Each networks have mentioned they’ve scrupulously adopted regulators’ steerage over the course of many years to remain properly inside the regulation. These spots can’t, for instance, make a name to motion, equivalent to telling their audiences to purchase a automotive or insurance coverage insurance policies.
This week options separate litigation in Washington, D.C., and Manhattan to forestall the Trump administration from dismantling the federally funded worldwide broadcasters Radio Free Europe/Radio Liberty and Voice of America. (On Tuesday, a federal decide issued a brief restraining order freezing any additional motion towards Radio Free Europe/Radio Liberty.) The Related Press is in search of a reversal of

Trump White Home guidelines barring it from some occasions for refusing to evolve to the president’s decree renaming the Gulf of Mexico because the Gulf of America. And FCC chief Carr has launched into investigations of each broadcast community save Fox — whose controlling proprietor, Rupert Murdoch, is an ally of the president.
The Heritage Basis’s Gonzalez wrote the part of the group’s Undertaking 2025 blueprint for the Trump administration that has foreshadowed a lot of his agenda. He attacked the general public broadcasters as leftists, writing, “To cease public funding is nice coverage and good politics.”
Gonzales mentioned others might pay for its programming: “The membership mannequin that the CPB makes use of, together with the funding from firms and foundations that it additionally receives, would permit these broadcasters to proceed to thrive,” he wrote. (The FCC’s Carr is difficult the legality of these company revenues by means of underwriting — a pincer motion on the system’s funds.)

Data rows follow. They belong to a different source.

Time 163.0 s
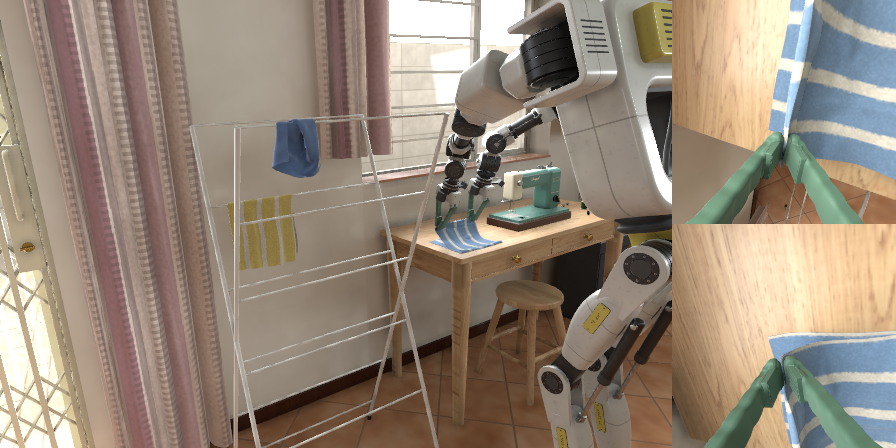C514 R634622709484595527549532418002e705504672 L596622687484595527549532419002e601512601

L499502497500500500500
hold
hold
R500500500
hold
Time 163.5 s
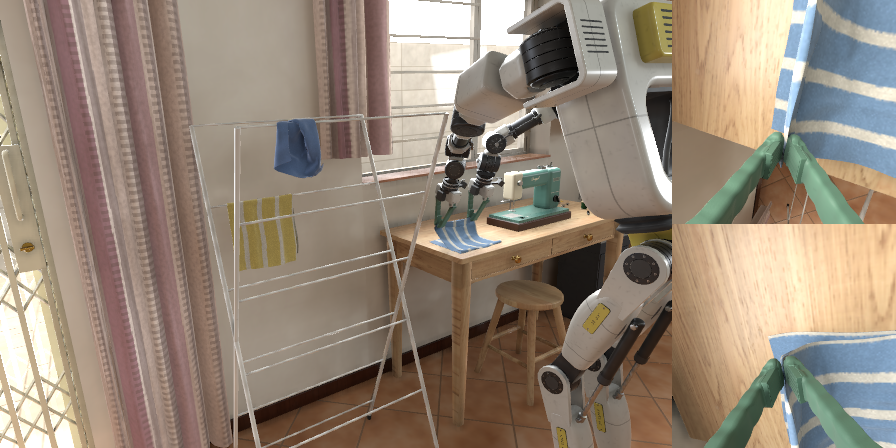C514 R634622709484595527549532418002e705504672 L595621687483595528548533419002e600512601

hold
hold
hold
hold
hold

Gonzales approvingly cited the conservative columnist George Will, who wrote in 2017, “If ‘Sesame Avenue’ programming had been put up for public sale, the hazard can be of getting trampled by the stampede of potential bidders.” Gonzales added, “Certainly, ‘Sesame Avenue’ is on HBO now, which reveals its potential as a cash earner.”
That line lands in another way now. Late final 12 months, HBO dropped the deal for brand new episodes with Sesame Workshop, putting a much smaller licensing association for again episodes. Sesame Avenue lately laid off roughly 20% of its workers consequently. No different streamer or broadcaster has but stepped ahead to pay for its new reveals.
In a latest column, Will argued for the tip of CPB funding: “CPB is just like the human appendix: vestigial, purposeless and inclined to unhealthy episodes.”
Disclosure: This story was reported and written by NPR Media Correspondent David Folkenflik and edited by Deputy Enterprise Editor Emily Kopp and Managing Editors Gerry Holmes and Vickie Walton-James. Beneath NPR’s protocol for reporting on itself, no NPR company official or information govt reviewed this story earlier than it was posted publicly.